Las Vegas Sun

April 25, 2024

Defendant in Nevada ranch standoff faces cross-examination

An Idaho man whose photo as an armed protester in Nevada was seen around the world returns to the witness stand Monday with trial nearing an end for six defendants accused of wielding weapons against federal agents during a 2014 standoff involving cattleman and states' rights advocate Cliven Bundy.

Eric Parker faces cross-examination after telling a jury in Las Vegas last week that he drove with two friends Bunkerville to protest what he felt were heavy-handed tactics by federal authorities dispersing and arresting protesters and rounding up Bundy cattle from public land.

"I was not looking for a fight, but I was not going to be bullied into not exercising my First Amendment," Parker testified Thursday. He referred to the constitutional right to speak freely, assemble and air grievances to the government.

Prosecutors and defense lawyers are preparing for closing arguments, possibly Tuesday, in the first of three planned trials arising from the confrontation that ended with the federal Bureau of Land Management abandoning the roundup of Bundy cattle.

Trial is expected to start next month in U.S. District Court for Cliven Bundy, sons Ammon and Ryan Bundy, and two other defendants who are characterized by prosecutors as leaders of a conspiracy to defy court orders to get the cows off public land. Trial for another six defendants would follow.

The six men currently standing trial are considered gunmen and followers in the confrontation. They face conspiracy, weapon and assault on a federal agent charges that could get each up to 101 years in federal prison.

Attorneys for Gregory Burleson of Arizona, Richard Lovelien of Oklahoma, and Idaho residents Scott Drexler, Todd Engel and Steven Stewart have not said whether their clients will testify.

"The big thing is the conspiracy charge," said Todd Leventhal, attorney for Drexler. "There was no conspiracy to do anything other than protest, and that's not illegal."

Jurors have heard from nearly 40 prosecution witnesses during two months of testimony. They heard last week from three defense witnesses and from Parker, 33, an electrician and father of two from Hailey, Idaho.

He was famously photographed in a prone position on a freeway overpass looking with an AK-47 style rifle through a seam in a concrete freeway barrier toward heavily armed federal agents in a dry riverbed below.
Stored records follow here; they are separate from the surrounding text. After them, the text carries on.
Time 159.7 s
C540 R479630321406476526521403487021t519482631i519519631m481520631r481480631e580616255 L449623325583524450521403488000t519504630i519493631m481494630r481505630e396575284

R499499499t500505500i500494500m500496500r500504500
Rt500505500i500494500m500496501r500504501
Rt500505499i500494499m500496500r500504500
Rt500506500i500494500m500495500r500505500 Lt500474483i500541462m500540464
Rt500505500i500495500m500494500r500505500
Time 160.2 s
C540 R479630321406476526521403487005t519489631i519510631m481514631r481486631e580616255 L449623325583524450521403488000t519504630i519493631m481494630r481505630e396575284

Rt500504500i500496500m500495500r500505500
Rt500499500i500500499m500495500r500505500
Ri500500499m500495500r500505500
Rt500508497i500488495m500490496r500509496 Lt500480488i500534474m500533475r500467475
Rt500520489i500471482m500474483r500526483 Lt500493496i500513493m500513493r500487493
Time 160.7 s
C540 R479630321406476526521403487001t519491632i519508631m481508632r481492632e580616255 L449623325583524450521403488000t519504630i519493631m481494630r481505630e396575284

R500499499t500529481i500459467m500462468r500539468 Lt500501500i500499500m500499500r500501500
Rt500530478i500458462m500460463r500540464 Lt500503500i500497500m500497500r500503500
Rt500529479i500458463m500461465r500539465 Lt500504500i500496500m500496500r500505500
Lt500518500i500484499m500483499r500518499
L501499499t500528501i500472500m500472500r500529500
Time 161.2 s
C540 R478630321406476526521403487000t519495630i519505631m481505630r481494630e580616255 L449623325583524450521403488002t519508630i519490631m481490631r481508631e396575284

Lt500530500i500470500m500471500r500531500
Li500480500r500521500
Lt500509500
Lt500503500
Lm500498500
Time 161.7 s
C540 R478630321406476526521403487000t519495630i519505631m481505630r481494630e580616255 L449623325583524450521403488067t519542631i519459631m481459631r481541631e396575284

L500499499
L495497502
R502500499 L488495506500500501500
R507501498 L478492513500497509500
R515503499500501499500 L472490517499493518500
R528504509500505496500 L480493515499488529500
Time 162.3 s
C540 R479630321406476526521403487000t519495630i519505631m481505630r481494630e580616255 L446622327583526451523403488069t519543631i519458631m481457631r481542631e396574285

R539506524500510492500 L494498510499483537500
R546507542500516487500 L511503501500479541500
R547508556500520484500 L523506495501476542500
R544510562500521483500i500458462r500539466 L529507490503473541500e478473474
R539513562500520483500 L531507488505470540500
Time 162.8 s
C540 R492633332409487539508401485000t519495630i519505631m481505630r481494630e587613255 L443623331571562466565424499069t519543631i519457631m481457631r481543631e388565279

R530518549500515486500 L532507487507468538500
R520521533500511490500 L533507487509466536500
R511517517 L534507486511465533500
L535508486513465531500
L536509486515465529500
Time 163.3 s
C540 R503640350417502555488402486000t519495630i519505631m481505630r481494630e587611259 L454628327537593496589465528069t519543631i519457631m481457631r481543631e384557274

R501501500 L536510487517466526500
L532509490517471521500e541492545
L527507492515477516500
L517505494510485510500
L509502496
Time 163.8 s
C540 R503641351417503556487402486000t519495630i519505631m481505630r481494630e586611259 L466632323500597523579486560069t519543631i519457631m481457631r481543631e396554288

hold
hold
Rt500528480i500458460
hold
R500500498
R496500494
The tense scene had flag-waving riders on horseback and more than 100 unarmed protesters including women and children facing about 30 federal agents at the gate of a corral in the U-shaped wash beneath the highway bridge.

"I put my weapon through the Jersey barrier. I admit to that," Parker said during questioning by his lawyer, Jess Marchese. "I made a decision. I didn't want to hurt anybody. But I also didn't want to see anybody get hurt in that wash."

The crowd demanded the release of about 400 cows rounded up in the Gold Butte area about 80 miles northeast of Las Vegas.

The agents demanded the crowd disperse, warning through loudspeakers that use of deadly force had been authorized.

Parker said he saw gunmen atop a mesa overlooking the area, and agents with body armor and rifles at the gate of a cattle corral below.

But he said he never had his finger on the trigger.

"I'm nervous. The people are moving up toward the gate and I don't know what's going to happen," Parker testified. "I thought they were going to shoot people in the wash."

The local sheriff brokered a truce, and after the cows were released Parker was interviewed by a man recording cellphone video on the overpass.

Force matching force averted violence, he told the man.